Pero hay rutinas y costumbres que inciden directamente en nuestra salud mental y nos hacen más resistente frente a los ‘ataques’ que podemos sufrir en este área.
Es habitual restarle importancia a aquellas actividades que nos protegen frente a los malestares psicológicos y suelen ser las primeras en caer de nuestra agenda por falta de tiempo o, simplemente, porque no les damos la importancia que tienen.
¿Cuántas veces hemos dejado de vernos con nuestros amigos porque llevamos toda la semana estresad@s, cansados y nos quedamos tirado/a en el sofá viendo cualquier cosa en la tele?
¿Sabemos qué "remedios" son necesarios para mantener una buena salud mental?
  1. Cuidemos las amistades. Tener una o dos amistades de calidad con las que quedar para tomar un café, un traguito y hablar del día es suficiente para fortalecer nuestra salud mental. Ejercitamos el cerebro, nos relajamos y segregamos las hormonas encargadas de aumentar tus niveles de felicidad.
  2. Tengamos una afición: Son las primeras en caer de nuestra dieta diaria y son de las más importantes para mantener una buena salud mental. Aficiones que suponen aprender una nueva habilidad como tocar un instrumento o dibujar, tejer o aprender un idioma, ejercitan nuestra mente y refuerzan nuestra autoestima.
    Haz algo diferente: Nos parece fácil tener un plan, una rutina. Nos da calma, pero puede llegar a aburrir. Trata de meter algo diferente en tu día o en tu semana.
  3. Cambiemos nuestro camino de vuelta a casa yendo por el que nos permite, por ejemplo, ver el mar (aunque sea más largo) o pasar por la plaza.
  4. ¡Rétémonos! Seguro que hay un montón de cosas a las que les tenemos miedo. Pongámonos la meta de hacerlas. Ya sea saltar en paracaídas, comer algo a lo que le tienes asco o hablar con esa persona con la que llevamos tiempo deseando contactar. 
  5. Léamos: leer tiene numerosos beneficios en nuestra salud mental. Es un ejercicio buenísimo para el cerebro. Reforzamos la atención sostenida y la memoria.
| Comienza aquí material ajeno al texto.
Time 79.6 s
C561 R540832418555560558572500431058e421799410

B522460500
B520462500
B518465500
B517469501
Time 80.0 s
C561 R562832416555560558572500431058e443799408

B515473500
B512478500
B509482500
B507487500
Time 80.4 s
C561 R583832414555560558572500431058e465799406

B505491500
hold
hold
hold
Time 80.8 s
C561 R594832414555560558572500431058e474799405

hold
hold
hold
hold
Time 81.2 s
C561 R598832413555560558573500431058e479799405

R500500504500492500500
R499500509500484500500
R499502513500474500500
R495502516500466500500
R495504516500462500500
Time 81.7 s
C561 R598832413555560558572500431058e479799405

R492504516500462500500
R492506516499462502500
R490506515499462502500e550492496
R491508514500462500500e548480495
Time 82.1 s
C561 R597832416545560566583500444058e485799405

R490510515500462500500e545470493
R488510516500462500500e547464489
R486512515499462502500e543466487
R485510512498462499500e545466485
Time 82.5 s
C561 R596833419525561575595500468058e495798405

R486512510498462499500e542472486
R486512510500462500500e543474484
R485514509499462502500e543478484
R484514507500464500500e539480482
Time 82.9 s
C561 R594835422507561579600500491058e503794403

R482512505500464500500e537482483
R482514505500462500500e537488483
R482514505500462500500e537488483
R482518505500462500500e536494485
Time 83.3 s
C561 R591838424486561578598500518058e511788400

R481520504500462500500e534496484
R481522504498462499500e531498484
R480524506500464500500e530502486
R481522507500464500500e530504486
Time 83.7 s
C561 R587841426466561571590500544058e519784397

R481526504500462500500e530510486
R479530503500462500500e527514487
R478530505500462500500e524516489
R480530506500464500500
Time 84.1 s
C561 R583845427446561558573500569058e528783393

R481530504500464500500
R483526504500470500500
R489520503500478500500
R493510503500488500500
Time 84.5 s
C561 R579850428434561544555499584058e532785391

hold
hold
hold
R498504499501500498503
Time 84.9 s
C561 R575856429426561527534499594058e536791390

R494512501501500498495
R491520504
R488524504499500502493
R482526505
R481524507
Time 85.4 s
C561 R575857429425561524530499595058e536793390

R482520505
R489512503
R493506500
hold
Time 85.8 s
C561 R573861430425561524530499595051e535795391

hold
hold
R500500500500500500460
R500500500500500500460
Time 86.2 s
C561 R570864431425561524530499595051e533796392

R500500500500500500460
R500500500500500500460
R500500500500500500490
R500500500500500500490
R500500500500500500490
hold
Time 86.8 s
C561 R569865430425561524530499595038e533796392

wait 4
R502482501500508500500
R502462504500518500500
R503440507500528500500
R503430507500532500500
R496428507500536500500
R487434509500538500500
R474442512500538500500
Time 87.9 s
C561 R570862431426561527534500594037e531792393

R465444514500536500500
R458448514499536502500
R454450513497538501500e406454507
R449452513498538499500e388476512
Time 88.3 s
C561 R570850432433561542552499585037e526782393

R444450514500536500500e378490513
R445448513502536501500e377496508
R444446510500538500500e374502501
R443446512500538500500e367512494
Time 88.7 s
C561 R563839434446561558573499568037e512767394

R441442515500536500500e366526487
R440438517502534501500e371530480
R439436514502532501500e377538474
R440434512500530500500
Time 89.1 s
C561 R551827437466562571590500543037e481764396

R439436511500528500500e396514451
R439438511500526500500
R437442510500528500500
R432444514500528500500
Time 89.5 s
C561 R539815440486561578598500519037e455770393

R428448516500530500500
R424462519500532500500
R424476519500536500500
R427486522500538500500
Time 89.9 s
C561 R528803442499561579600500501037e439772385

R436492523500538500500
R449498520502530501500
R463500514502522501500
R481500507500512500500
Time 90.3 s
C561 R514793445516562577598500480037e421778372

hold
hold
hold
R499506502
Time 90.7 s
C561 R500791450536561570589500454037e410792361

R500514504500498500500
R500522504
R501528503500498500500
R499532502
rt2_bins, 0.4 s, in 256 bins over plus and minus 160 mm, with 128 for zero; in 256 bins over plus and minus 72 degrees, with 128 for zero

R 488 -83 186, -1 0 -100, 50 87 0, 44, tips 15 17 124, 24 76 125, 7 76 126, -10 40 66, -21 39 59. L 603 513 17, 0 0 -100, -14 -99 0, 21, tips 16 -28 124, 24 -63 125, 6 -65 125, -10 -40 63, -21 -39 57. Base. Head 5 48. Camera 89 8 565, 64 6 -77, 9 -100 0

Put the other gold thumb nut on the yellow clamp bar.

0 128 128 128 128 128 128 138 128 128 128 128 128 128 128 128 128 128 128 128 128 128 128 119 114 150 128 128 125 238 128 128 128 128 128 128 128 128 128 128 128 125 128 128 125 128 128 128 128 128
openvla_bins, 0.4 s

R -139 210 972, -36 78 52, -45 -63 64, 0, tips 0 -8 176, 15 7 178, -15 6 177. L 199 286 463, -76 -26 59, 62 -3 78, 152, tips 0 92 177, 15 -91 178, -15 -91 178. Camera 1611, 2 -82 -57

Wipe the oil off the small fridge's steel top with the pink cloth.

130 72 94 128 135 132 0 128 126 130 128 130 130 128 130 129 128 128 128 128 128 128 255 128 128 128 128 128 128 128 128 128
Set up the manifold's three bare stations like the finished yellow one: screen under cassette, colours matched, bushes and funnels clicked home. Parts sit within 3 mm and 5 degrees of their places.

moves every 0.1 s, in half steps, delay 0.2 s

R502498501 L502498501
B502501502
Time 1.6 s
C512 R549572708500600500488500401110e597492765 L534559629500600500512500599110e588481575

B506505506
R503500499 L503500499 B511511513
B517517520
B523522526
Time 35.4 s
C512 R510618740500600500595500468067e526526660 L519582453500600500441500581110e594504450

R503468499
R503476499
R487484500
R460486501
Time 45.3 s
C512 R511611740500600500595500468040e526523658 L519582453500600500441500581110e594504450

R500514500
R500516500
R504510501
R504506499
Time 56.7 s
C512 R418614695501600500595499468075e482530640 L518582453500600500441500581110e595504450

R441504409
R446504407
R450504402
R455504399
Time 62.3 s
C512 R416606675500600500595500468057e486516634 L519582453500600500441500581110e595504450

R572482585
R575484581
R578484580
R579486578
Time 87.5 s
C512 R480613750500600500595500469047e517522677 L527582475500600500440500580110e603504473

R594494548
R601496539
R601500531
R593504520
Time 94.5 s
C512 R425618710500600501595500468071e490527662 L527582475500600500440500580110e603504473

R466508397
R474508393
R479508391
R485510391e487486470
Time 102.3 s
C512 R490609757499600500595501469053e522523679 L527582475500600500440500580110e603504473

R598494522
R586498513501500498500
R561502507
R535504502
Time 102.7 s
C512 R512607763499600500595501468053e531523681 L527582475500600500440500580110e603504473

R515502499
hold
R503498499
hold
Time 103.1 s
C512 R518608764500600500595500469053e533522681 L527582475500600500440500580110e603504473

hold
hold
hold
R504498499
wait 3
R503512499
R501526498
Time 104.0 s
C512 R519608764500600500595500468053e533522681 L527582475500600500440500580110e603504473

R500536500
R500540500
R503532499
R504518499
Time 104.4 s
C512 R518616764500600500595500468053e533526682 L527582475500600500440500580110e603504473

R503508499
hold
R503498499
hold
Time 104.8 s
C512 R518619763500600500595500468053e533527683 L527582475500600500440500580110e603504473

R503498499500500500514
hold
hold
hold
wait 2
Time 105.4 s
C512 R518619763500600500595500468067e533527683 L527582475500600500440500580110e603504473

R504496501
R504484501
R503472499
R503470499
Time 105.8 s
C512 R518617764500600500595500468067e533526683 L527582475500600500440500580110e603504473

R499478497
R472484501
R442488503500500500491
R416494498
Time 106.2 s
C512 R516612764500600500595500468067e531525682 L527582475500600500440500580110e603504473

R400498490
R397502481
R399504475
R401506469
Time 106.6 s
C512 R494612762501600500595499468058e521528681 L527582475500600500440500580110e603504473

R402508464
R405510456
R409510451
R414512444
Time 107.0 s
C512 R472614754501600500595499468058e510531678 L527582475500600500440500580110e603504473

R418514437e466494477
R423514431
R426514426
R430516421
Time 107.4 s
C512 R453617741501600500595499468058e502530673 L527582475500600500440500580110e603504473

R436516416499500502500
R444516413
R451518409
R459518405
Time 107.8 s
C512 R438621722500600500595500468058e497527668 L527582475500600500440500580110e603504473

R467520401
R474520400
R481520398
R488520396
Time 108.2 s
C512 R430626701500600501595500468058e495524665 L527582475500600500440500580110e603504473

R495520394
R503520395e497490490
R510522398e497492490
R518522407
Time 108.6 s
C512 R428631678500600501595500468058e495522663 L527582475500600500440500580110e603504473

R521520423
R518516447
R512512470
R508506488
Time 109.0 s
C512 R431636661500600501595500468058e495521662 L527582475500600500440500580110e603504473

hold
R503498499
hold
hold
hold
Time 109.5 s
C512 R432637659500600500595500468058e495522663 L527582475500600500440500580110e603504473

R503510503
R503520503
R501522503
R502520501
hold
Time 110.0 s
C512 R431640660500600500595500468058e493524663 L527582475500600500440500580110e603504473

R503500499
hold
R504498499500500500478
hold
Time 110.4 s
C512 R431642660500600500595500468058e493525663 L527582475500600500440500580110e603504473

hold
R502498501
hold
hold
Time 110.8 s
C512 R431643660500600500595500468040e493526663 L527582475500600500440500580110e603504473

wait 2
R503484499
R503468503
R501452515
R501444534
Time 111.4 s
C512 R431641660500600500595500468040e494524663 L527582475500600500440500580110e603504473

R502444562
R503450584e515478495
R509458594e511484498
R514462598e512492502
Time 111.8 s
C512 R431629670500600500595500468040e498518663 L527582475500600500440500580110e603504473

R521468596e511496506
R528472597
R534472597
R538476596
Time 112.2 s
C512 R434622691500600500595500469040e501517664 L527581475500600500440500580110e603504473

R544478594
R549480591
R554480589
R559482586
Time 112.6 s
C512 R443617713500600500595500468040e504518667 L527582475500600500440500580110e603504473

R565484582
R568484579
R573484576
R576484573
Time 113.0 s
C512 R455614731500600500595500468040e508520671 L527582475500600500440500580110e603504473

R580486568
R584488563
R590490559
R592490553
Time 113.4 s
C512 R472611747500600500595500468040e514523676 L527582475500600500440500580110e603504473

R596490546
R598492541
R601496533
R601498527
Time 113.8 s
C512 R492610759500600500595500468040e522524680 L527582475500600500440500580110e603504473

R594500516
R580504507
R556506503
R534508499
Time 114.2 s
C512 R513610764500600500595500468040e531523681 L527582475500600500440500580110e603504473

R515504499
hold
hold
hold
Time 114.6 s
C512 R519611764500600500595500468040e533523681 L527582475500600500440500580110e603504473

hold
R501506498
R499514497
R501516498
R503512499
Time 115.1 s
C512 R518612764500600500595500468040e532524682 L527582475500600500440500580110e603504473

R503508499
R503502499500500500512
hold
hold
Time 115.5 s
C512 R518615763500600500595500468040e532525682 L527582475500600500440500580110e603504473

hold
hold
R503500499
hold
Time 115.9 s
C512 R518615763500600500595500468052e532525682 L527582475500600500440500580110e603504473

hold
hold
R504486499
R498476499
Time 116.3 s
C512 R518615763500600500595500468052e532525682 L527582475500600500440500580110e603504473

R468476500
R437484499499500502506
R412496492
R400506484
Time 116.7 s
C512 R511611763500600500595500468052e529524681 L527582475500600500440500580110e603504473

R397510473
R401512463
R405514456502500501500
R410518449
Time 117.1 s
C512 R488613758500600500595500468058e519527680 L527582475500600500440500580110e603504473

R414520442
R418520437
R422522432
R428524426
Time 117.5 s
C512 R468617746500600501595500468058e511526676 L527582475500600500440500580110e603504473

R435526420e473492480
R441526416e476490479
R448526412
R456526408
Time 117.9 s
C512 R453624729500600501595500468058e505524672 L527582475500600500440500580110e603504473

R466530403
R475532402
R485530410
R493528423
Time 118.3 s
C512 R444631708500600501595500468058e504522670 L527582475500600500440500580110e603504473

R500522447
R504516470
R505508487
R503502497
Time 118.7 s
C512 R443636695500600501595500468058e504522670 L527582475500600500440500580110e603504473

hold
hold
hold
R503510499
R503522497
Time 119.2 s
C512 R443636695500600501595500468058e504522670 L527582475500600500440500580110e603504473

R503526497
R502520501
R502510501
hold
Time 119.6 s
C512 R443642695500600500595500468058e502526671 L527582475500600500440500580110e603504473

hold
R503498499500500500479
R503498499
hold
Además, tenemos el privilegio de poder “meternos” en la piel de otros, pudiendo sentir y ver el mundo como otra persona, enriqueciendo nuestro repertorio emocional.
  6. Conozcamos a gente nueva (y cuánto más diferente sea de nosotros…¡mejor!): Aprendemos otras formas de interpretar la realidad y de responder ante la misma situación, nos ayuda a ver nuevas perspectivas y a tener una mente más abierta.
  7. Viajemos. No hace falta irse lejos o visitar lugares exóticos, ni tampoco que sean largas y caras. Pasar un par de días en un lugar cercano, nos dará la oportunidad de conocer costumbres diferentes a las nuestras. Nos sorprenderemos de lo que podemos aprender a pocos kilómetros de tu casa. 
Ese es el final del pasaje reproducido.